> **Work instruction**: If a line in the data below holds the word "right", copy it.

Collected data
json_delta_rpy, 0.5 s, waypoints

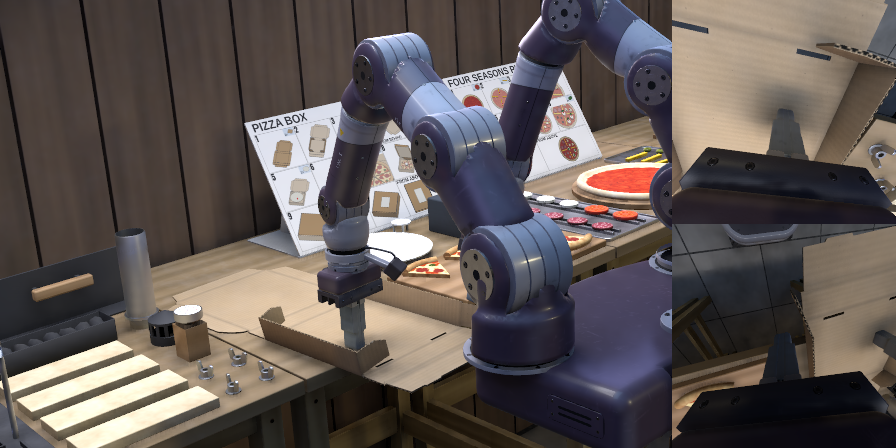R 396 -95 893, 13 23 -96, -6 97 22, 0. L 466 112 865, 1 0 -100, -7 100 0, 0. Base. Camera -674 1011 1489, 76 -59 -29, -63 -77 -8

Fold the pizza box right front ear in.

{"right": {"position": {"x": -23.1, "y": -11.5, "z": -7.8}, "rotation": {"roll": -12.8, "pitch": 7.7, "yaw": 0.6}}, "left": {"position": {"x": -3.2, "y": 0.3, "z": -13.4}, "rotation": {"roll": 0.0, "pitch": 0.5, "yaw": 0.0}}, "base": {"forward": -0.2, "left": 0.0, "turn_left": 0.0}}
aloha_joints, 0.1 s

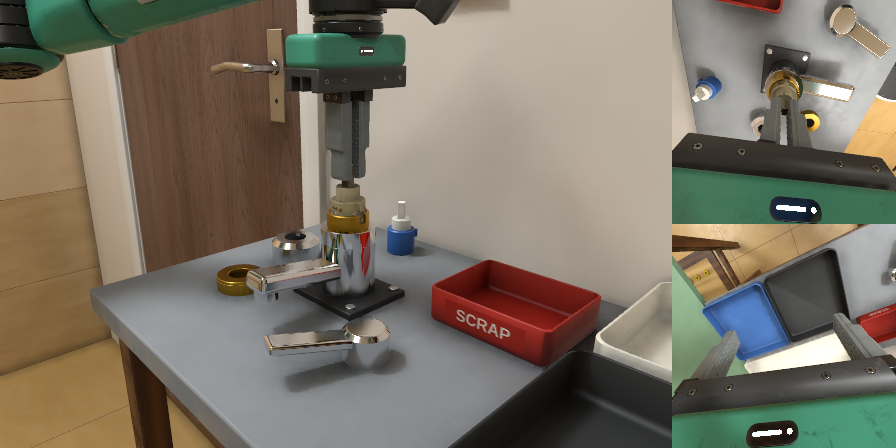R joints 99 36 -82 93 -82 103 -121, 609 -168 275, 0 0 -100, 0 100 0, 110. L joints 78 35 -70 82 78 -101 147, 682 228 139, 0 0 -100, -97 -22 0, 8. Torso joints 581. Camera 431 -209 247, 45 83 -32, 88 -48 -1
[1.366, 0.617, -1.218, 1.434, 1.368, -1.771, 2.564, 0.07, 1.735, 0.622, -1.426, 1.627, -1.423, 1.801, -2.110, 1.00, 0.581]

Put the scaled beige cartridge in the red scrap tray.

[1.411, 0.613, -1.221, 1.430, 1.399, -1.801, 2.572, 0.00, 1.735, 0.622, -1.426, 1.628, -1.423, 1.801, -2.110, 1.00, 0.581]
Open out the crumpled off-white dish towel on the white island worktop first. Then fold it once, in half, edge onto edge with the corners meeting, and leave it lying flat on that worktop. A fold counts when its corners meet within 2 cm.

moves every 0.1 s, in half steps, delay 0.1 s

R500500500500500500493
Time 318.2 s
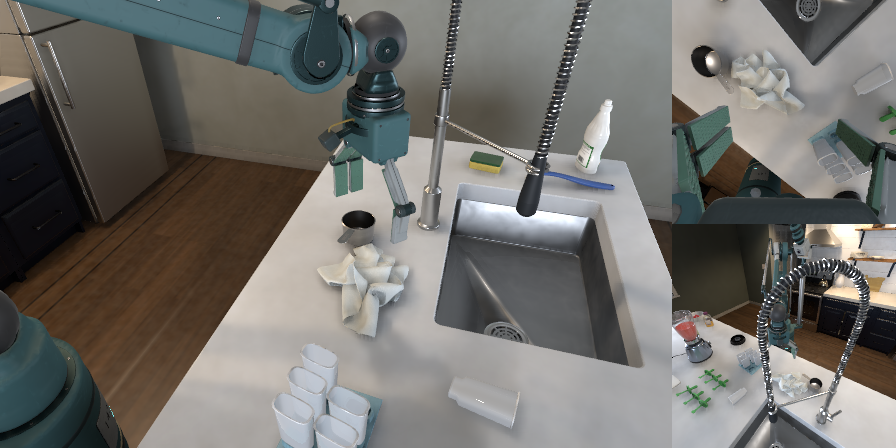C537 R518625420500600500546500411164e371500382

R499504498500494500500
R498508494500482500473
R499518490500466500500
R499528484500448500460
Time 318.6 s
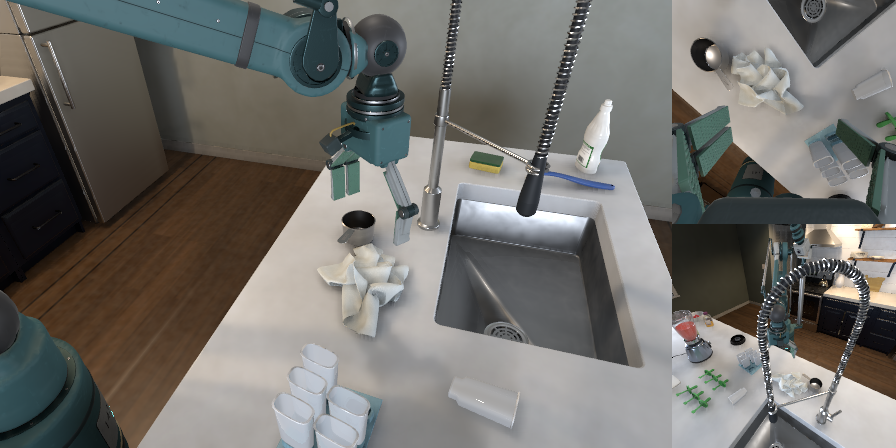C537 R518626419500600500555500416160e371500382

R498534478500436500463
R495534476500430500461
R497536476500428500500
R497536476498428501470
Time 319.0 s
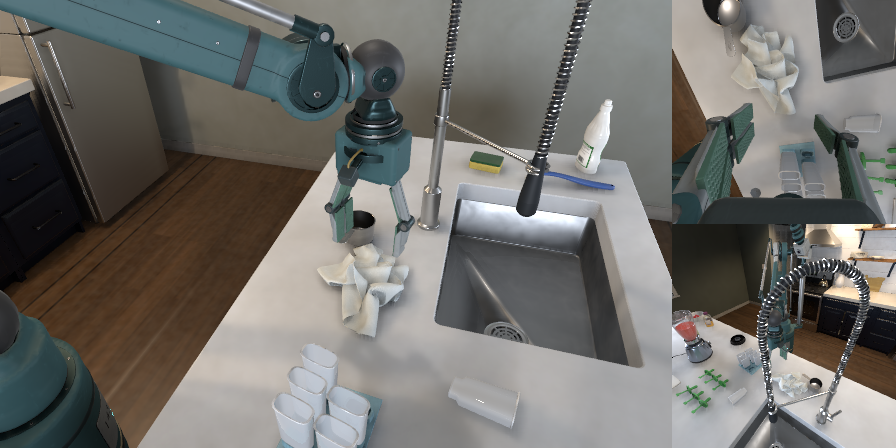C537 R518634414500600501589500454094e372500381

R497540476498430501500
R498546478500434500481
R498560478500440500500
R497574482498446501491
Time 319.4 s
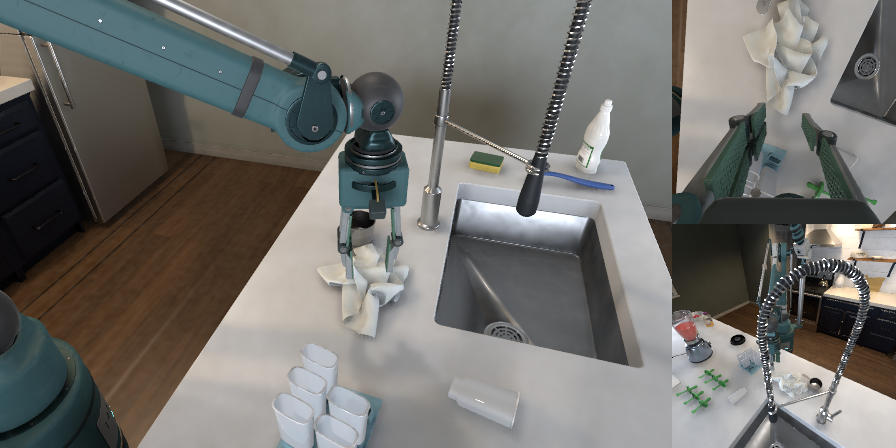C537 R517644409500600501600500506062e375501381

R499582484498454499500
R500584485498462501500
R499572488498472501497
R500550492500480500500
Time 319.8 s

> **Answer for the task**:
Fold the pizza box right front ear in.
{"right": {"position": {"x": -23.1, "y": -11.5, "z": -7.8}, "rotation": {"roll": -12.8, "pitch": 7.7, "yaw": 0.6}}, "left": {"position": {"x": -3.2, "y": 0.3, "z": -13.4}, "rotation": {"roll": 0.0, "pitch": 0.5, "yaw": 0.0}}, "base": {"forward": -0.2, "left": 0.0, "turn_left": 0.0}}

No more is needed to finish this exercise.